1. ## Displacement of particle motion

A particle moves along a line so tat its position at any time t>= 0 is given by the function

$s(t)= t^2-3t+2$

where s is measure in meters and t is measured in seconds

Find the displacement in meters and t is measured in seconds

The book gives this:
The displacement of the object over the time inverval from t to tx (they used delta t but this is easier for the purpose) is

delta S = f(t + tx) - f(t)

I did what I needed, by acting as this is a difference quotient without a limit or denominator, to solve normally and got this:

$tx^2 + 2txt - 3xt$

The answer, however, is 10.
I'm sure there is some reason why the above (as in my answer) = 2t. But, I don't know how.

Thank you!.

2. Originally Posted by Truthbetold
A particle moves along a line so tat its position at any time t>= 0 is given by the function

$s(t)= t^2-3t+2$

where s is measure in meters and t is measured in seconds

Find the displacement in meters and t is measured in seconds

The book gives this:
The displacement of the object over the time inverval from t to tx (they used delta t but this is easier for the purpose) is

delta S = f(t + tx) - f(t)

I did what I needed, by acting as this is a difference quotient without a limit or denominator, to solve normally and got this:

$tx^2 + 2txt - 3xt$

The answer, however, is 10.
I'm sure there is some reason why the above (as in my answer) = 2t.
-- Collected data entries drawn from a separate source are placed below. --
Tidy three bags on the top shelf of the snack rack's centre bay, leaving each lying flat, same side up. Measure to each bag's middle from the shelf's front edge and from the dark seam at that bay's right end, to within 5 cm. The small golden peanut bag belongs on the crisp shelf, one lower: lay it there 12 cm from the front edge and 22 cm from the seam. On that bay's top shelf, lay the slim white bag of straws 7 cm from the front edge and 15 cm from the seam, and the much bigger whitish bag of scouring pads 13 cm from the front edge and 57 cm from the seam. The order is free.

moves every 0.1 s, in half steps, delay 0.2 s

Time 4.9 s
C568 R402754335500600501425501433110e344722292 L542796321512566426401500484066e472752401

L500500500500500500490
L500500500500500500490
But, I don't know how.

Thank you!.
There seems to be something missing from the problem statement (at least
as far as I can tell). Meybe there are some implied conditions applicable to
the problems in the section of your course this comes from.

RonL

3. Originally Posted by Truthbetold
A particle moves along a line so tat its position at any time t>= 0 is given by the function

$s(t)= t^2-3t+2$

where s is measure in meters and t is measured in seconds

Find the displacement in meters and t is measured in seconds

.
.
.

The answer, however, is 10.
I'm sure there is some reason why the above (as in my answer) = 2t. But, I don't know how.
If the answer is 2t = 10 then obviously you have an upper value of t = 5? (Which you didn't mention.)

If so, then I am assuming the problem is to find the displacement between the times t = 0 s and t = 5 s?

$s(0) = 0^2 - 3 \cdot 0 + 2 = 2$

$s(5) = 5^2 - 3 \cdot 5 + 2 = 12$

so
$s(5) - s(0) = 12 - 2 = 10$

In the future, please write out the whole question.

-Dan